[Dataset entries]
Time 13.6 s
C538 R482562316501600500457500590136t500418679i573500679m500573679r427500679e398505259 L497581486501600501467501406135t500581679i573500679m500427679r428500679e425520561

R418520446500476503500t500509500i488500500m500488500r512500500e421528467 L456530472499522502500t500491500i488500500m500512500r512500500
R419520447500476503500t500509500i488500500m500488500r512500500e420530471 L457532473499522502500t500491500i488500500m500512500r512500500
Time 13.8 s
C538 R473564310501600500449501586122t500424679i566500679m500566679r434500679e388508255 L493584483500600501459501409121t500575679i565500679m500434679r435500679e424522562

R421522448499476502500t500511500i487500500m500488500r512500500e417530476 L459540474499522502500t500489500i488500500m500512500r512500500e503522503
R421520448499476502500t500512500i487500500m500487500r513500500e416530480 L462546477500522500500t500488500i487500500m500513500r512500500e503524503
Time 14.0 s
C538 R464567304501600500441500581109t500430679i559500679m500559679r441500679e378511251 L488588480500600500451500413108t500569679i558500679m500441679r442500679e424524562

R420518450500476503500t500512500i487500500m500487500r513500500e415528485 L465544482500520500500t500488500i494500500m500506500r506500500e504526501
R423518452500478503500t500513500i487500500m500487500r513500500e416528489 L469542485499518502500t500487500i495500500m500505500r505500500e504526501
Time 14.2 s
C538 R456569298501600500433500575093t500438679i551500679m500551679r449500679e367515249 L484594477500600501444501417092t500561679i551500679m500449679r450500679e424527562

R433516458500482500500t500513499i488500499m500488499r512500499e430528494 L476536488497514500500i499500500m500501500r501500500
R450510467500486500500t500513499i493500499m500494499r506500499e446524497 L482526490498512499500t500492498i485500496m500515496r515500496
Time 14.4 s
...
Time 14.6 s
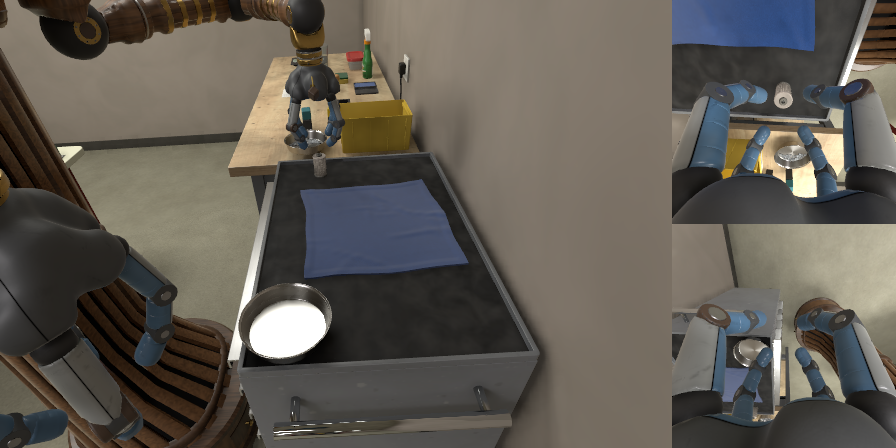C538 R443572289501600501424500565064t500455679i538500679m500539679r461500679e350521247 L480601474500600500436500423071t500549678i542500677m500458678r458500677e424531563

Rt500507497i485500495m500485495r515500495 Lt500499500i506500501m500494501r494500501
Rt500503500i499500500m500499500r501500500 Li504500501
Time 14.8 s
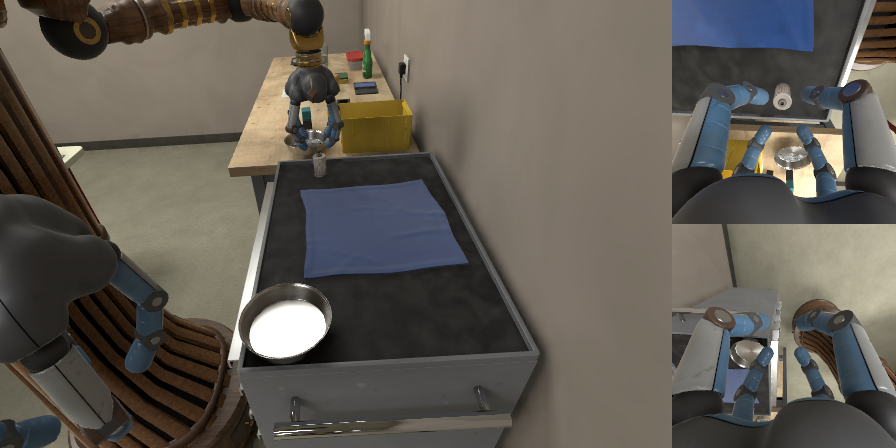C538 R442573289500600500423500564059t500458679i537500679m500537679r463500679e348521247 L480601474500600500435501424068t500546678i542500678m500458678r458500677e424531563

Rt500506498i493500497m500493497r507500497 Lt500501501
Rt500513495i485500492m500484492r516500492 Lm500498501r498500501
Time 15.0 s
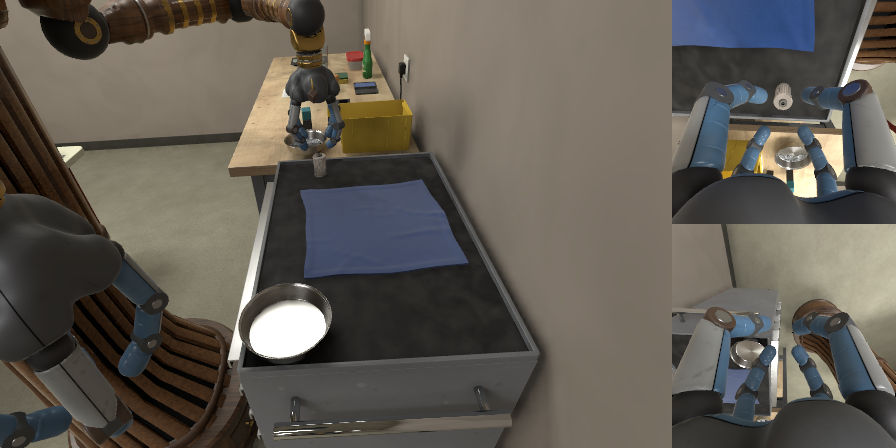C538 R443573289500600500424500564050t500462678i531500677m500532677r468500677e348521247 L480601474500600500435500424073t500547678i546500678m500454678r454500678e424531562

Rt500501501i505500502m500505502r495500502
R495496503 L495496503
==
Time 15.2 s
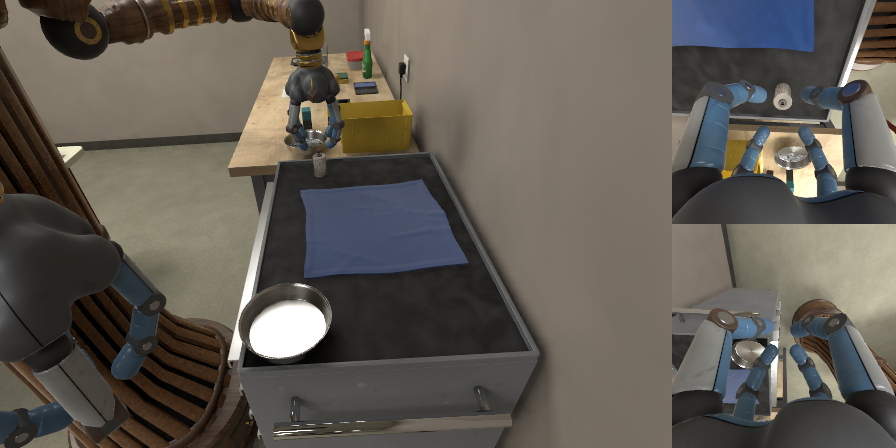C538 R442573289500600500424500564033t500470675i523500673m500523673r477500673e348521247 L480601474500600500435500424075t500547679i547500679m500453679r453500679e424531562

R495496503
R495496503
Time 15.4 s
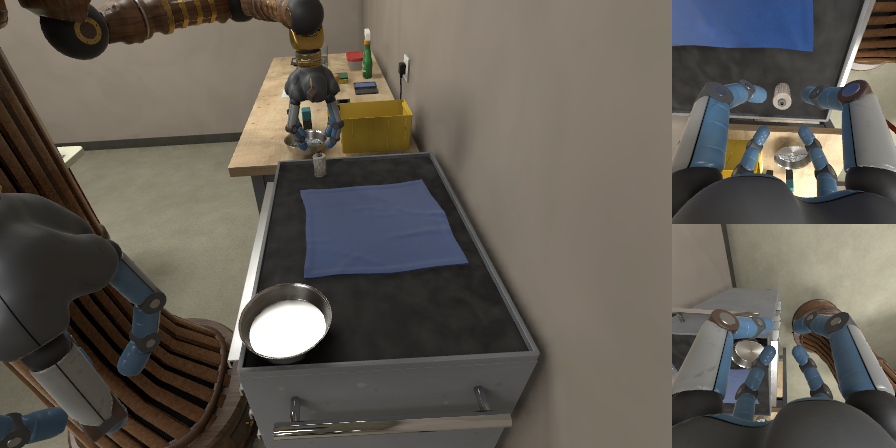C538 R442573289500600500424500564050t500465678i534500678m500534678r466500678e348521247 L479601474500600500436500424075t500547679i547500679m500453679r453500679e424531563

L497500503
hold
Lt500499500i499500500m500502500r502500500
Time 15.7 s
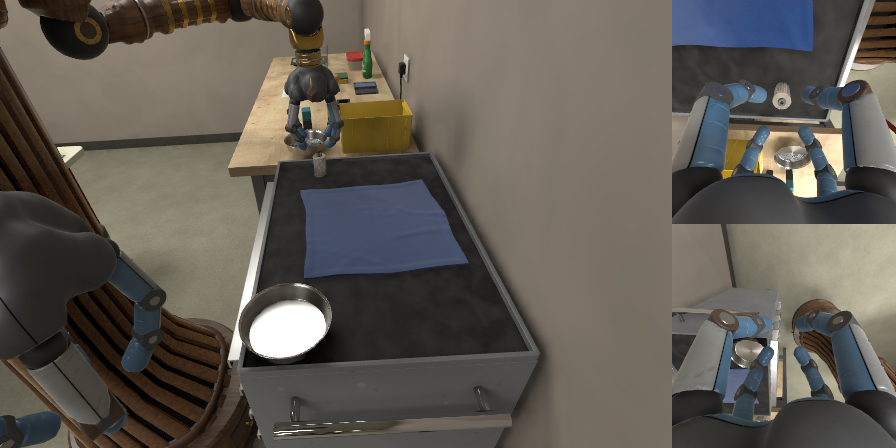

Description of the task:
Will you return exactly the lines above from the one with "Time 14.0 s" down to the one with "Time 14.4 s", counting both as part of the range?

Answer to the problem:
Time 14.0 s
C538 R464567304501600500441500581109t500430679i559500679m500559679r441500679e378511251 L488588480500600500451500413108t500569679i558500679m500441679r442500679e424524562

R420518450500476503500t500512500i487500500m500487500r513500500e415528485 L465544482500520500500t500488500i494500500m500506500r506500500e504526501
R423518452500478503500t500513500i487500500m500487500r513500500e416528489 L469542485499518502500t500487500i495500500m500505500r505500500e504526501
Time 14.2 s
C538 R456569298501600500433500575093t500438679i551500679m500551679r449500679e367515249 L484594477500600501444501417092t500561679i551500679m500449679r450500679e424527562

R433516458500482500500t500513499i488500499m500488499r512500499e430528494 L476536488497514500500i499500500m500501500r501500500
R450510467500486500500t500513499i493500499m500494499r506500499e446524497 L482526490498512499500t500492498i485500496m500515496r515500496
Time 14.4 s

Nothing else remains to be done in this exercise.